Lauréat de l’appel d’offres organisé en 1998 puis remisé dans un tiroir jusqu’en 2006, le projet de réaménagement signé Jean Nouvel est à nouveau sur les rails (lire le JdA no 276, 29 février 2008, p. 6). Le programme vise à intégrer un élément moderne au sein de l’architecture de style beaux-arts. Cette extension prévoit l’installation dans la cour intérieure du bâtiment d’un cube de verre – pour un total de 3 800 mètres carrés de surface supplémentaire.
Trois des cinq plateaux (répartis du sous-sol jusqu’au toit) seront reliés au musée par un système de passerelles et laisseront apparaître les façades intérieures. Encore en discussion, un pavillon de verre pourrait se dresser dans le jardin en face du musée. Estimée à 80 millions de francs suisses (55,7 millions d’euros), l’opération relève d’un partenariat public-privé : la Ville s’est engagée à prendre en charge la moitié du coût de construction, dès l’instant où l’équivalent des fonds était apporté par des mécènes.
Mais depuis sa création en 2006, la Fondation pour l’agrandissement du musée, présidée par le député libéral Renaud Gautier, n’est parvenue qu’à réunir 9 millions de francs suisses (6,2 millions d’euros) auprès de fondations (en majorité bancaires), et de particuliers. C’est ici qu’intervient Jean Claude Gandur, richissime homme d’affaires d’origine vaudoise (lire ci-contre). Le collectionneur signe en mars 2010 une convention avec le musée où il s’engage, par le biais de sa Fondation Gandur pour l’art (FGA), à verser le solde sur les 40 millions de francs suisses (27,8 millions d’euros) d’origine privée nécessaires à la réalisation du projet. Soit 5 millions « dès que le projet d’agrandissement aura reçu tous les feux verts administratifs et légaux », et plus d’une vingtaine de millions par la suite.
Un bonheur ne venant jamais seul, le musée se voit confier une partie des prestigieuses collections d’art moderne et d’archéologie de son bienfaiteur pour une durée de quatre-vingt-dix-neuf ans.

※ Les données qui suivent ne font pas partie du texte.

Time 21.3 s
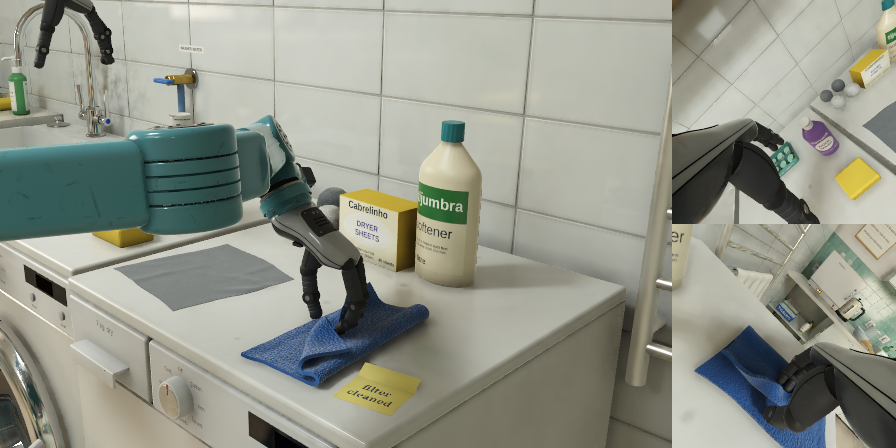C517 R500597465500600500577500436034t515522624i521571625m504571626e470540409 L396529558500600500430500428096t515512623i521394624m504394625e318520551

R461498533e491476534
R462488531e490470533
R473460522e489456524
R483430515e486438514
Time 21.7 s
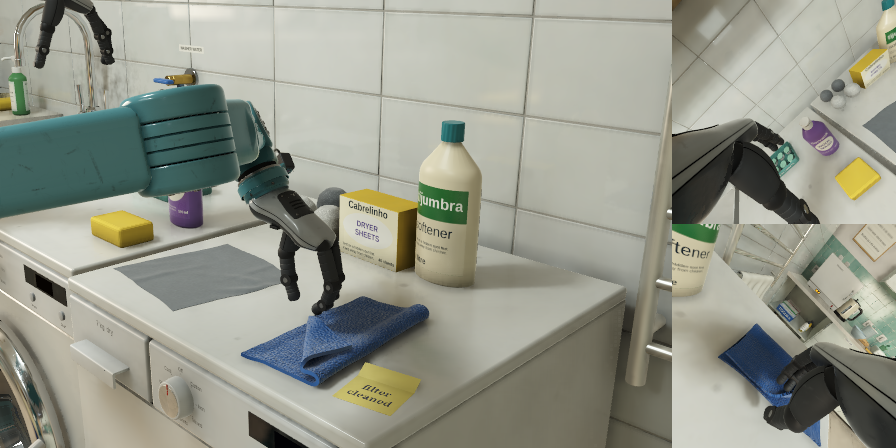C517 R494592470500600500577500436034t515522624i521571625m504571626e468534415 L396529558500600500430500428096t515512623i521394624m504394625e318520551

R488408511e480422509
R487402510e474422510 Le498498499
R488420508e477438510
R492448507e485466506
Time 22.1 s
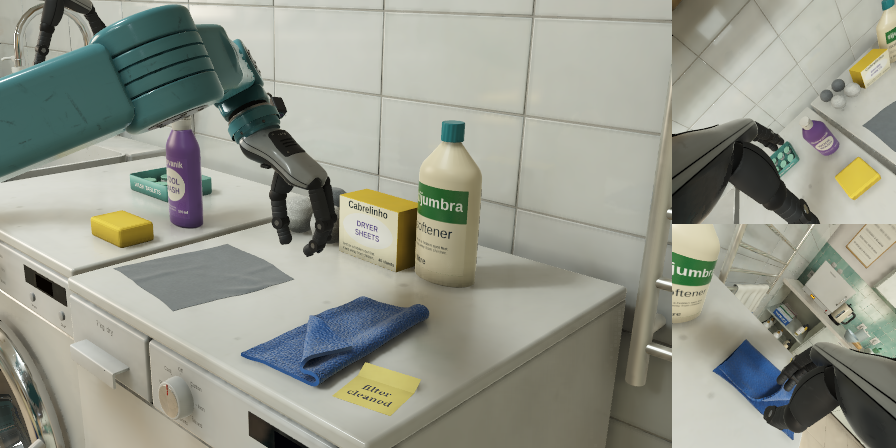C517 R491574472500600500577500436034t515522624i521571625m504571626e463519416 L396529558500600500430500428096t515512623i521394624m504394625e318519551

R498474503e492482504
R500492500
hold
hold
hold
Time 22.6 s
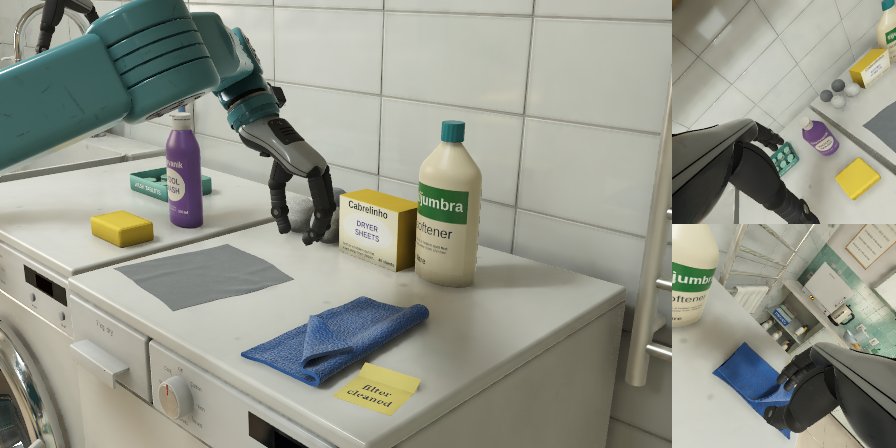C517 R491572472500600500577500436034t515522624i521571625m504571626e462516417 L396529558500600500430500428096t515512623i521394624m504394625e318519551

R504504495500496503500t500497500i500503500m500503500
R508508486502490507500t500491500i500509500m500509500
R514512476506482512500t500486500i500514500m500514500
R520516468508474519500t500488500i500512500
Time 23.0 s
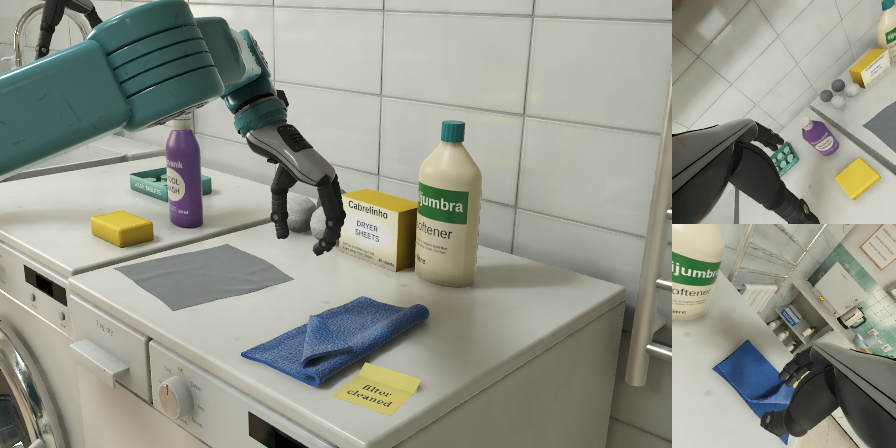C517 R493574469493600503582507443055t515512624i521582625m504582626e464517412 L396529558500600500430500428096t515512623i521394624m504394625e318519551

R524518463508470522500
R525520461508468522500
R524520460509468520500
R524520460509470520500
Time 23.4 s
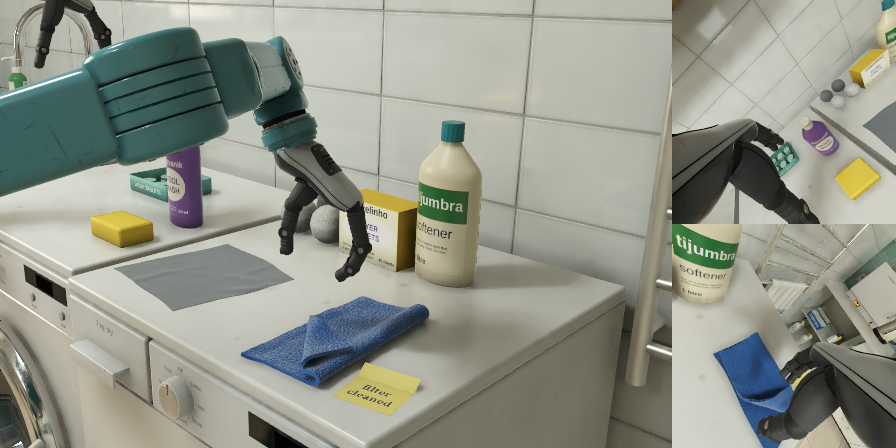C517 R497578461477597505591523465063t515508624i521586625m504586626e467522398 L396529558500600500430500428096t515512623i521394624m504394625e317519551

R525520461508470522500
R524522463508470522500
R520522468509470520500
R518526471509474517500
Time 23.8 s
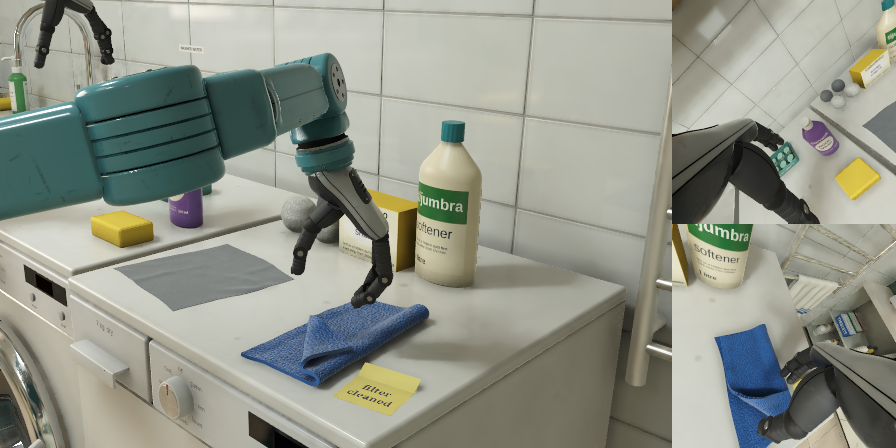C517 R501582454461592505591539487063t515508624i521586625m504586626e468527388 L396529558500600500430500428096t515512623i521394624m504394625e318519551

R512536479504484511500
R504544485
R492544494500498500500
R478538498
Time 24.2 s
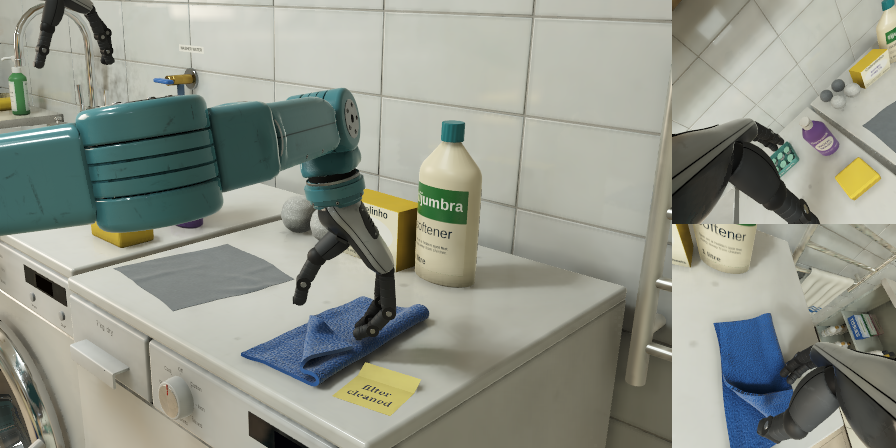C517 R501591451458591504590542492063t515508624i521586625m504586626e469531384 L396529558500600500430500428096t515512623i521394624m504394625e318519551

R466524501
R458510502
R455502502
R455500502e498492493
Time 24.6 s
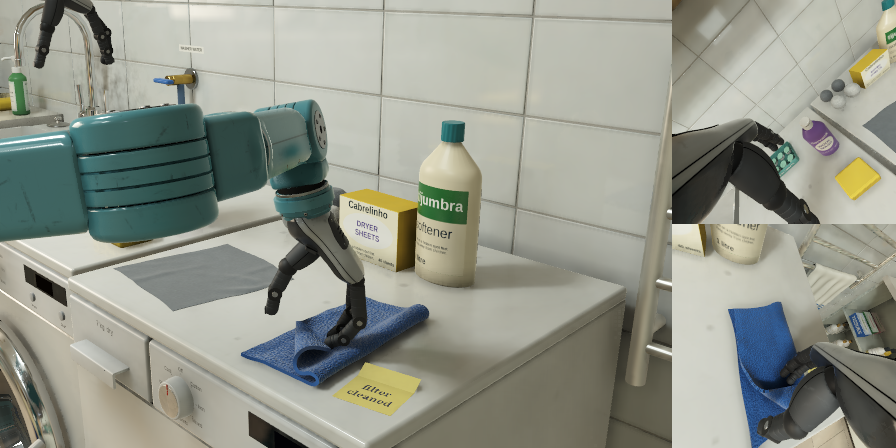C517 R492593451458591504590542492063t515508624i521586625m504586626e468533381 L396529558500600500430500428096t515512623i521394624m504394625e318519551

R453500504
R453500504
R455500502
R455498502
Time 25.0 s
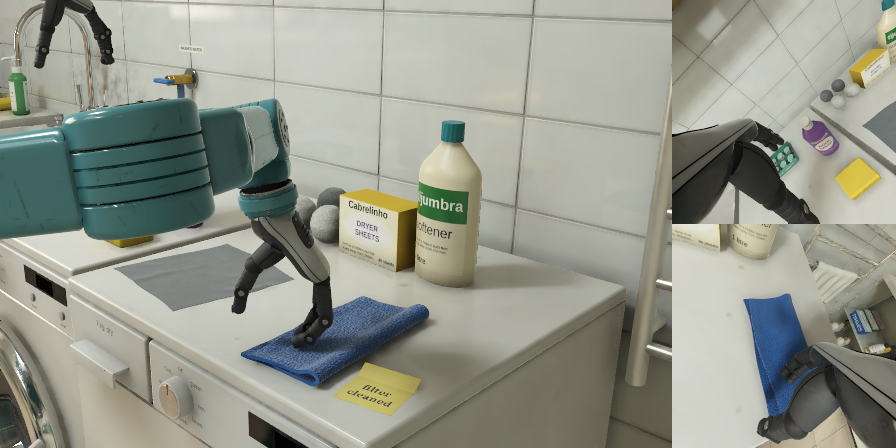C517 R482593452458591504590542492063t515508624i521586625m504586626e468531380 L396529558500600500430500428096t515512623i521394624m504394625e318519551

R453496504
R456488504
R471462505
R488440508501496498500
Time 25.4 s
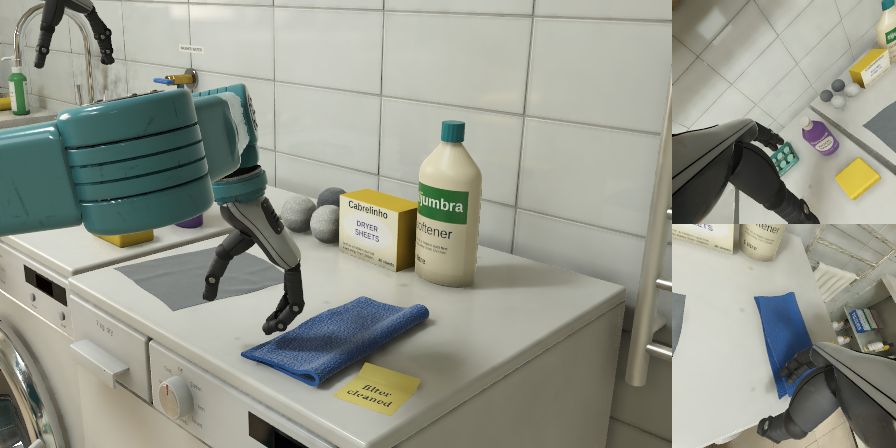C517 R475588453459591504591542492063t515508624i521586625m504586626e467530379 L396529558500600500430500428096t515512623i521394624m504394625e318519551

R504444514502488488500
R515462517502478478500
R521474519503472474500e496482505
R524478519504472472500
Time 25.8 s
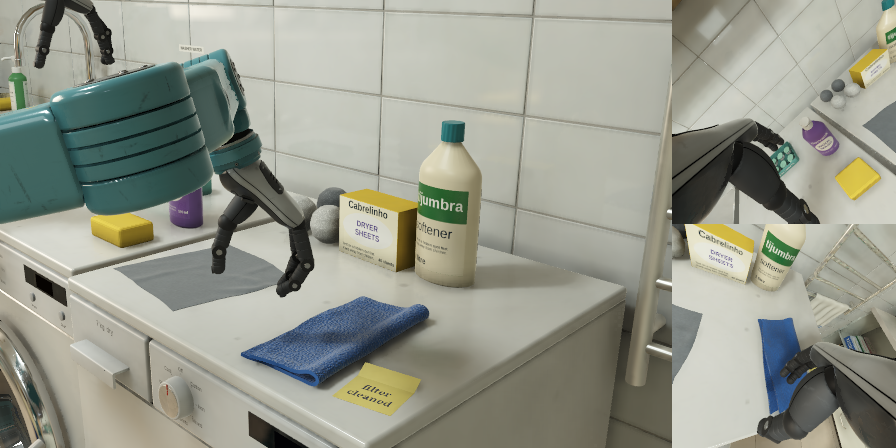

D’après les termes d’une convention, la fondation aura son siège au musée, et l’extension Nouvel sera baptisée « Espace FGA ». Le corpus d’art moderne (250 tableaux signés Soulages, Van de Velde, Hartung, Mathieu, de Staël…) y sera exposé de manière permanente, tandis que la moitié (au moins) des objets archéologiques (Égypte, Grèce, Rome, Proche-Orient) fusionneront avec les collections existantes.
La fondation s’engage en outre à financer une exposition tous les deux ans.
Si Genève est une ville où le mécénat est une tradition solide et souvent discrète, le conservatisme architectural y est roi. Le projet n’est pas exempt de détracteurs, les uns soucieux de préserver l’intégrité du bâtiment et sa luminosité, les autres opposés à un restaurant panoramique surplombant le toit du musée. La transfiguration des lieux n’est donc pas à l’abri d’une initiative populaire, pratique référendaire courante en Confédération helvétique. Ainsi le nouveau directeur Jean-Yves Marin s’est-il efforcé de réunir un comité consultatif pour rétablir le dialogue.
Forts du préavis favorable de la Commission des monuments et sites (CMNS), Jean Nouvel et l’architecte genevois Fabrice Juncker s’entretiendront avec les collectifs tels « Patrimoine suisse-Genève » ou « Action Patrimoine vivant ». Si le consensus est obtenu et le référendum contourné, le nouveau musée pourrait ouvrir ses portes en 2016, après deux ans et demi de travaux. Jean-Yves Marin se dit prêt à se battre pour mener le projet à son terme ; et voit dans la finalisation du projet du Musée d’ethnographie un signe encourageant (lire page 7).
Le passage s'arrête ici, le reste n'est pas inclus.